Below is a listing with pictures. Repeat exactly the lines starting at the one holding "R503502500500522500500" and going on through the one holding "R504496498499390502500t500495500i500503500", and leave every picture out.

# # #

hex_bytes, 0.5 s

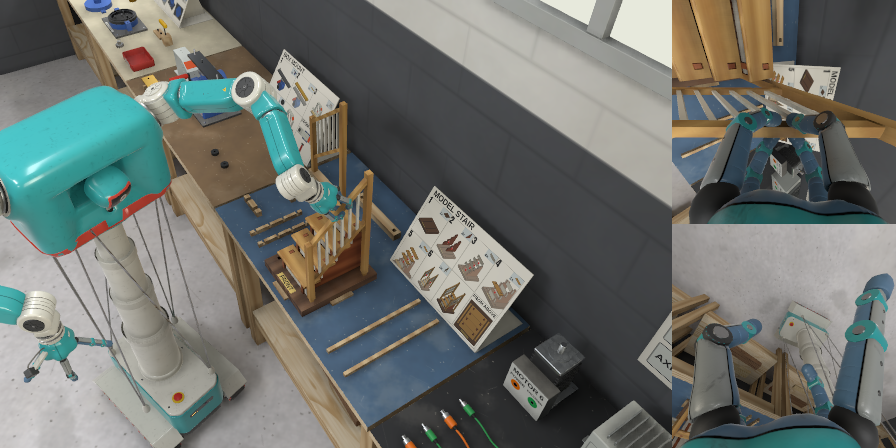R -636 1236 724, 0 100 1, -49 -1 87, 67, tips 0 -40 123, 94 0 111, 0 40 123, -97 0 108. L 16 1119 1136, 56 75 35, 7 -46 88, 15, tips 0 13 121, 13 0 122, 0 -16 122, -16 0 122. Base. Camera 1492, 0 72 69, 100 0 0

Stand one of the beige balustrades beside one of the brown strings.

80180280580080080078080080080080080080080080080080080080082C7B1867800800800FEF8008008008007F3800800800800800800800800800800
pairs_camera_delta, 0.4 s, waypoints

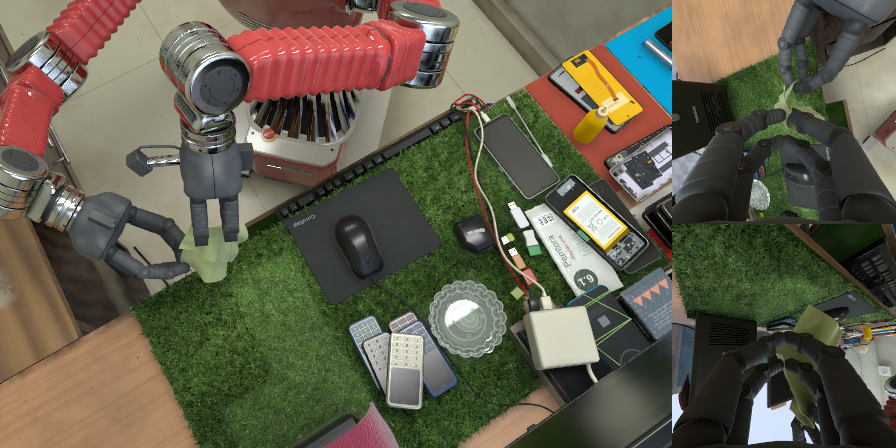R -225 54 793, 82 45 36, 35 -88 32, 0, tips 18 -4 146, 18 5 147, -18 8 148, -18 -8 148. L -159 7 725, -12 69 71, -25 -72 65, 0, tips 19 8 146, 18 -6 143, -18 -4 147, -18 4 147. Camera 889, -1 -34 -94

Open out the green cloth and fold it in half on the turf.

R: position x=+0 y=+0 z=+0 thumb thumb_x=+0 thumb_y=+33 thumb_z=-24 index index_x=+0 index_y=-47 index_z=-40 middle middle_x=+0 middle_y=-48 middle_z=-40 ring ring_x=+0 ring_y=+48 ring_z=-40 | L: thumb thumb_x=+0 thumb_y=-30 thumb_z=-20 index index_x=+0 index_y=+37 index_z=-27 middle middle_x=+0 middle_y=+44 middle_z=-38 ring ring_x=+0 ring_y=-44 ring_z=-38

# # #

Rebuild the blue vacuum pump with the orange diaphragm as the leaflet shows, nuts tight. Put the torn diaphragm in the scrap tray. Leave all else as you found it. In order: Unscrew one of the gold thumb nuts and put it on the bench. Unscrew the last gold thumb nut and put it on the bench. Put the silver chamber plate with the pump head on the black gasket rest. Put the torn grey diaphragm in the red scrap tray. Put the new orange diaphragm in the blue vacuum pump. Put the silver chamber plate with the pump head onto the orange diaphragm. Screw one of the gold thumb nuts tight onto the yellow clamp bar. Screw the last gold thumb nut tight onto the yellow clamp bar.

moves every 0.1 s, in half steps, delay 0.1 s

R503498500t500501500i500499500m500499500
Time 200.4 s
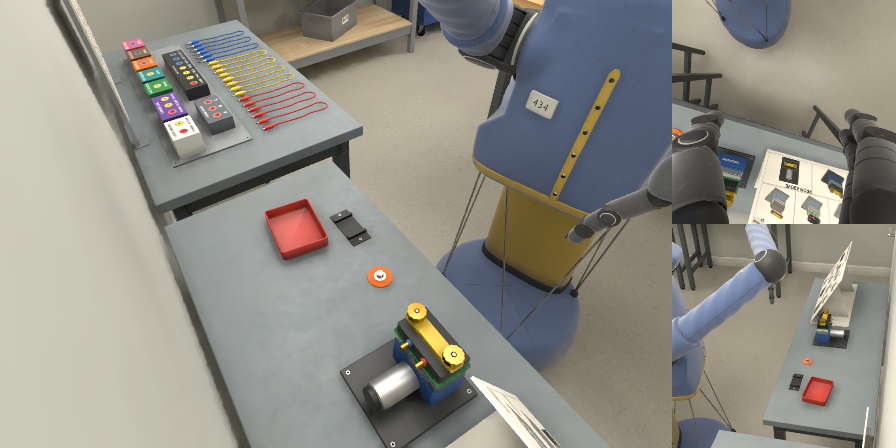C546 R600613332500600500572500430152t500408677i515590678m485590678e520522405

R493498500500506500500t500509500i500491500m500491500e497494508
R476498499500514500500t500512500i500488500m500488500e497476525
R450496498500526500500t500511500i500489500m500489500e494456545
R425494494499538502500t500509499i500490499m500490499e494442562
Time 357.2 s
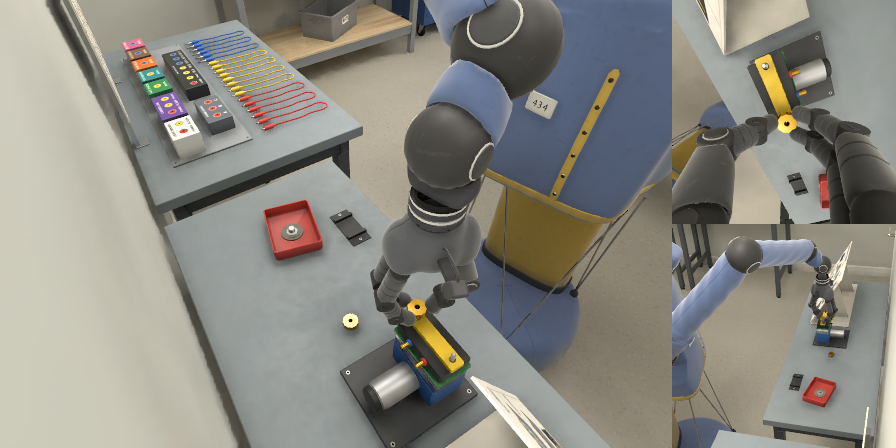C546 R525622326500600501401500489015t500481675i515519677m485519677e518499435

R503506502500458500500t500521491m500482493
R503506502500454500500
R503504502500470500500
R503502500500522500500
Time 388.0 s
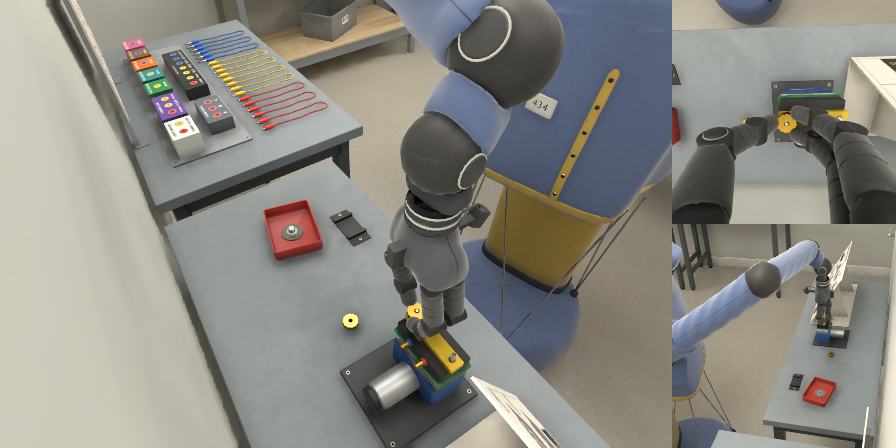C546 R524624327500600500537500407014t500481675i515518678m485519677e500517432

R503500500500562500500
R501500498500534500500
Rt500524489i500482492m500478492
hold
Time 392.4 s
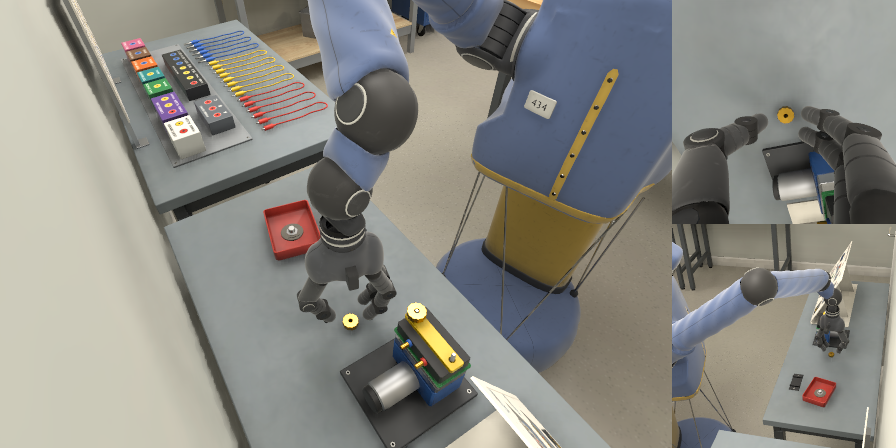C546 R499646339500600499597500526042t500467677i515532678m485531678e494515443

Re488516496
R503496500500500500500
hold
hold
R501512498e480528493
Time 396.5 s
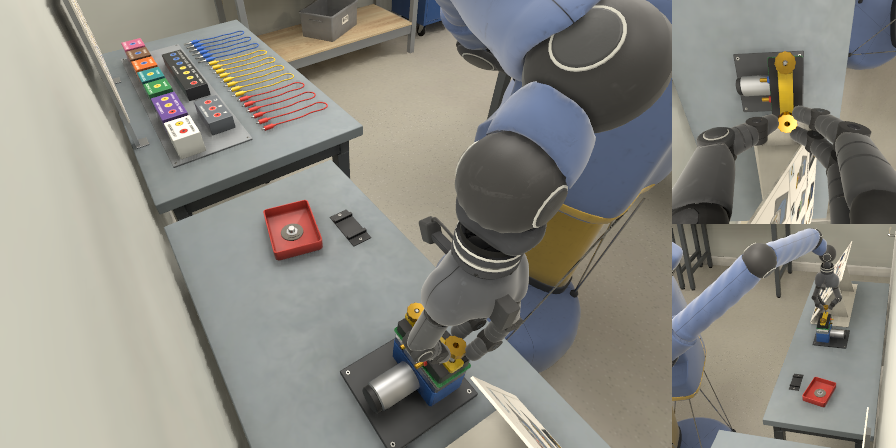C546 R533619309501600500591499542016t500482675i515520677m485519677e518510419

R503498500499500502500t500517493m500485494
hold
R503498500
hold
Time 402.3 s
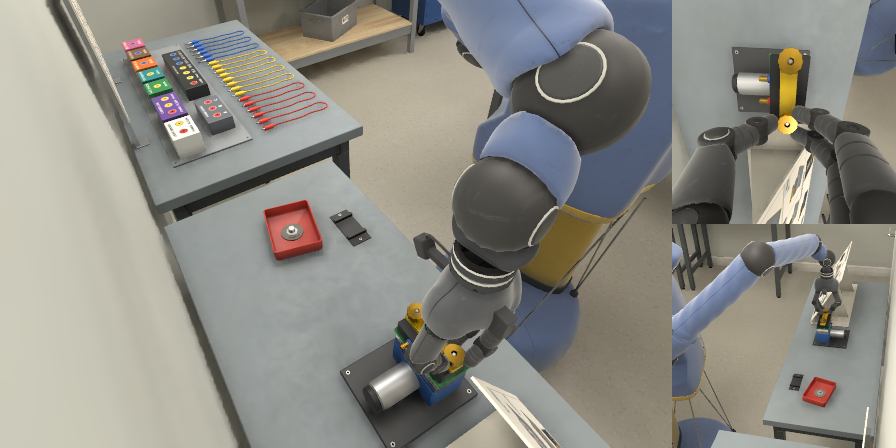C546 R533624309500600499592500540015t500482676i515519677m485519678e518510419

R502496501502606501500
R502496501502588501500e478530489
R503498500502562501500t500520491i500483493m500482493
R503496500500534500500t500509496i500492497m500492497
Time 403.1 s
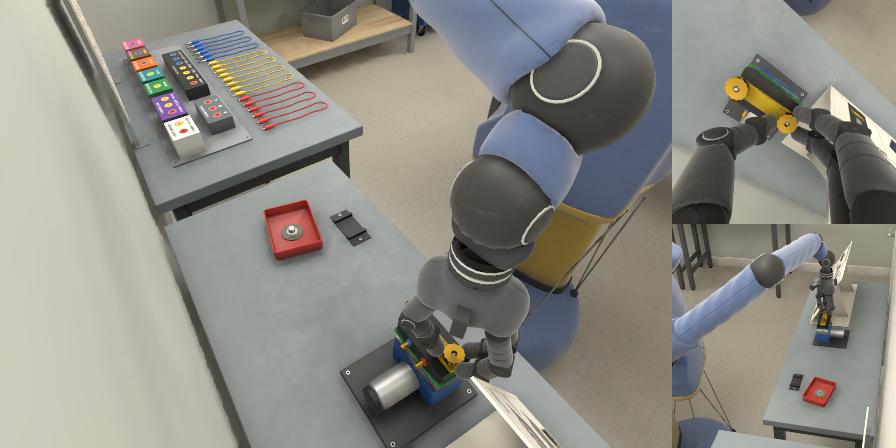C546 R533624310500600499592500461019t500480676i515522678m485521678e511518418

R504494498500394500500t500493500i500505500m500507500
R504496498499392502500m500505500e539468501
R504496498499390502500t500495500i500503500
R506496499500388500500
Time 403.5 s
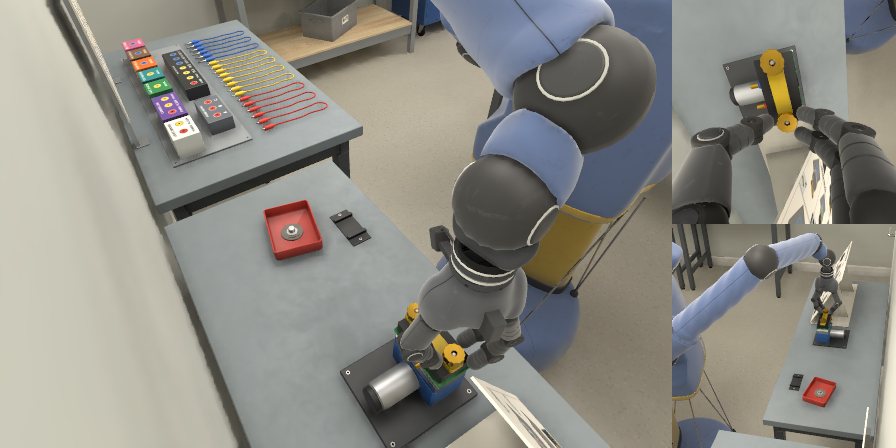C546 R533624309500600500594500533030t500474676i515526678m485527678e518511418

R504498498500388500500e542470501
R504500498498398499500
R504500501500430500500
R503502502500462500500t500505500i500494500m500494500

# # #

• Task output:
R503502500500522500500
Time 388.0 s
C546 R524624327500600500537500407014t500481675i515518678m485519677e500517432

R503500500500562500500
R501500498500534500500
Rt500524489i500482492m500478492
hold
Time 392.4 s
C546 R499646339500600499597500526042t500467677i515532678m485531678e494515443

Re488516496
R503496500500500500500
hold
hold
R501512498e480528493
Time 396.5 s
C546 R533619309501600500591499542016t500482675i515520677m485519677e518510419

R503498500499500502500t500517493m500485494
hold
R503498500
hold
Time 402.3 s
C546 R533624309500600499592500540015t500482676i515519677m485519678e518510419

R502496501502606501500
R502496501502588501500e478530489
R503498500502562501500t500520491i500483493m500482493
R503496500500534500500t500509496i500492497m500492497
Time 403.1 s
C546 R533624310500600499592500461019t500480676i515522678m485521678e511518418

R504494498500394500500t500493500i500505500m500507500
R504496498499392502500m500505500e539468501
R504496498499390502500t500495500i500503500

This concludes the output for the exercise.